La nouvelle loi sur le ministère public annule donc totalement les amendements de 2009 et fusionne les fonctions de ministre de la

Justice et de procureur général pour les confier à une seule personne, le ministre de la Justice. Le Commissaire aux droits de l’homme

de la Pologne (Ombudsman) a contesté la nouvelle loi devant la Cour constitutionnelle. La légalité du comité de juges de la Cour

constitutionnelle qui a examiné cette affaire a été cependant remise en question, car il comprenait des juges nommés illégalement et

l’Ombudsman a donc décidé de retirer sa requête. […]

Comme l’indique la Commission de Venise, conférer des pouvoirs étendus à un responsable politique qui occupe le poste de ministre de

la Justice « crée un risque réel d’abus ». […] le simple fait que le ministère public soit exposé à un risque d’abus politique contre lequel

la loi ne prévoit pas de garanties, met en péril l’État de droit en Pologne et suscite de graves inquiétudes. Le ministère public, et le

système judiciaire en général, doivent être non seulement indépendants et impartiaux, mais aussi être perçus comme tels.

En outre, la loi confère des pouvoirs considérables au procureur général, et par conséquent au ministre de la Justice, dans le cadre de

la nomination et de la promotion des procureurs ainsi que des actions disciplinaires prises à leur encontre (y compris la révocation).

Les procureurs sont nommés par le procureur général, sur proposition du procureur national (substitut du procureur général qui est

également un représentant politique). Si le procureur général peut solliciter l’avis d’un conseil de procureurs, il n’est pas tenu de le

respecter. Par ailleurs, il peut, « dans des cas particulièrement justifiés », nommer le candidat proposé par le procureur national sans

passer par un concours. Après la première nomination, aucun concours n’est prévu et les promotions sont décidées par la hiérarchie.

En ce qui concerne les procédures disciplinaires, le procureur général a notamment le droit d’inspecter les activités des juridictions

disciplinaires (composées des procureurs subordonnés au procureur général), de réprouver les transgressions constatées, d’exiger des

explications ainsi que la réparation des effets des transgressions.

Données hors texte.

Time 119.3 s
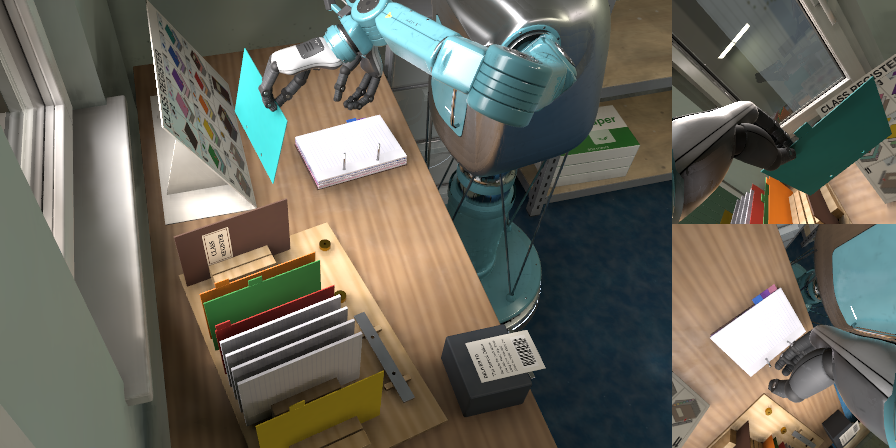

La combinaison de ces pouvoirs confère au procureur un contrôle total sur les carrières des procureurs individuels et du service public

en tant que tel. […] La concentration de tous ces pouvoirs (excessifs) entre les mains du ministre de la Justice expose le système aux

abus, compromet l’indépendance de la justice et va à l’encontre du principe de respect de l’État de droit. »

1. Conseil de l’Europe, Assemblée parlementaire, Le fonctionnement

des institutions démocratiques en Pologne, Rapport,

Doc. 15025, 6 janvier 2020, paras 45-58.